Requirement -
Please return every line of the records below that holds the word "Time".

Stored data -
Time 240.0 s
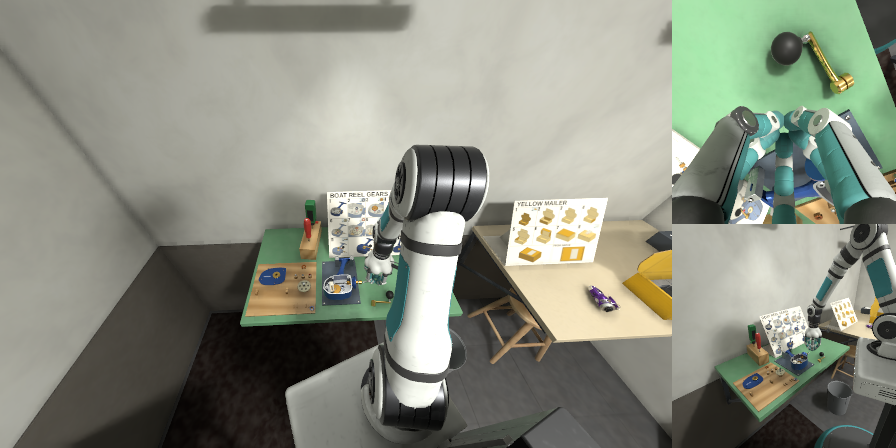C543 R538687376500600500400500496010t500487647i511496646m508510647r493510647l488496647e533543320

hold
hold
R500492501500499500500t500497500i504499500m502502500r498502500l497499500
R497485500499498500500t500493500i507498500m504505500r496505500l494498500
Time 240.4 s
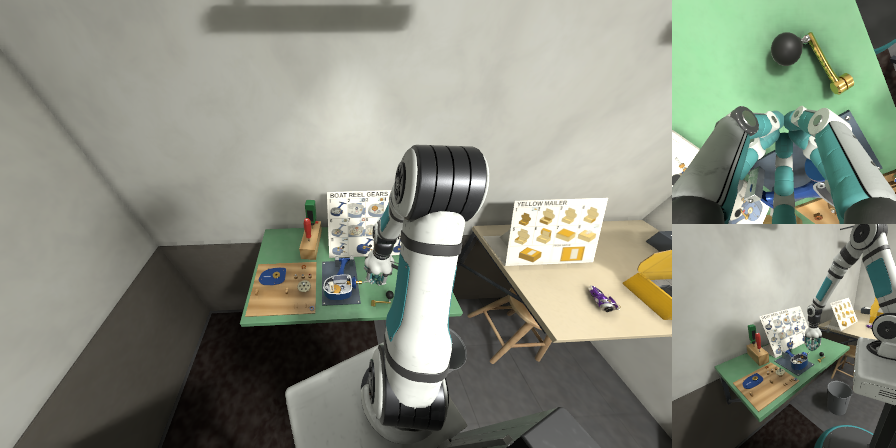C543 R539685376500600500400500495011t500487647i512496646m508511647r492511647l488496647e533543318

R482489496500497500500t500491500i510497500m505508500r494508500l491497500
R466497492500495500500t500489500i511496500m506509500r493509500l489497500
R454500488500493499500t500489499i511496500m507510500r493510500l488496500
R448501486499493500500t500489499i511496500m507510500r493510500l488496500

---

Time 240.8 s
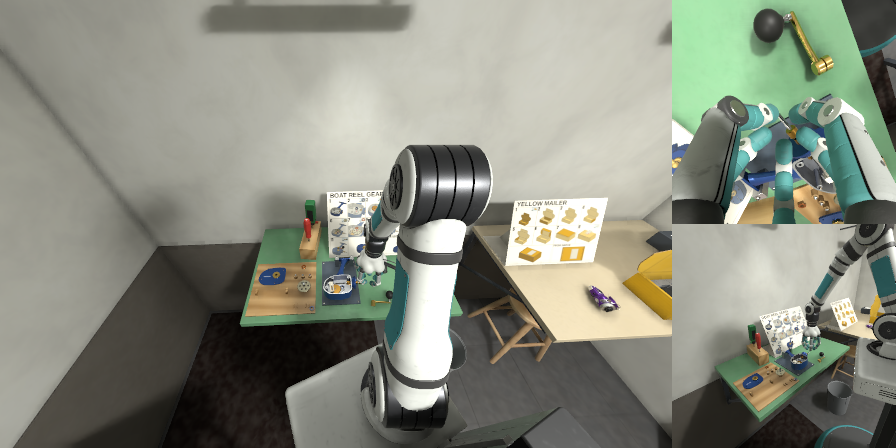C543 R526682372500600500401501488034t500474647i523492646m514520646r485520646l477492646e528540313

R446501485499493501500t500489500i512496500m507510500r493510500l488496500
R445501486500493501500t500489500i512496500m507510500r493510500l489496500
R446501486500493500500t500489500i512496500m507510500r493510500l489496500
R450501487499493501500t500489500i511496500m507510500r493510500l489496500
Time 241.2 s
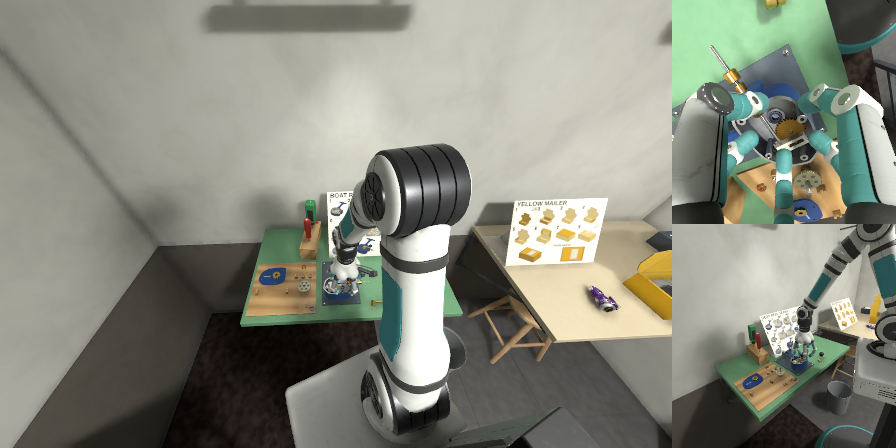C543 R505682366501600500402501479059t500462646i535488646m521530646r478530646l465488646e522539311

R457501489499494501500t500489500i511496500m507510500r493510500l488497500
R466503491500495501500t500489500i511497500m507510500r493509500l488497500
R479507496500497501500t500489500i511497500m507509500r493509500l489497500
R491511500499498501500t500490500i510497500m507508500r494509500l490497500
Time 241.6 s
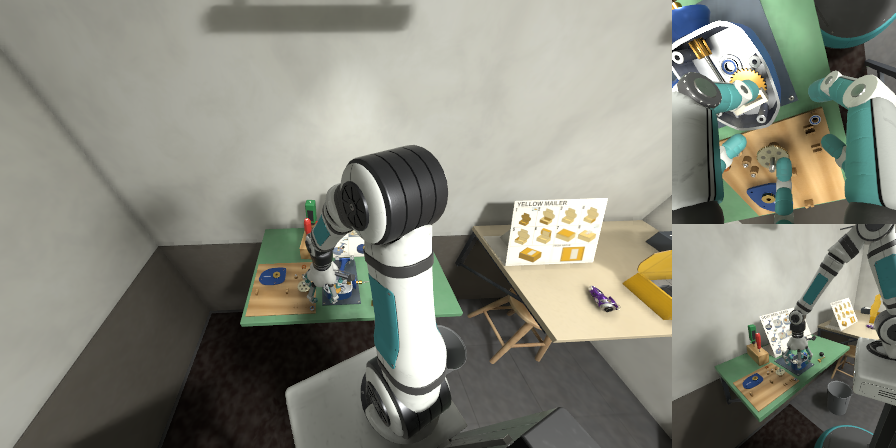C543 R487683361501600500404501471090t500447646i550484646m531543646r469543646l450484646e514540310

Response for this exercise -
Time 240.0 s
Time 240.4 s
Time 240.8 s
Time 241.2 s
Time 241.6 s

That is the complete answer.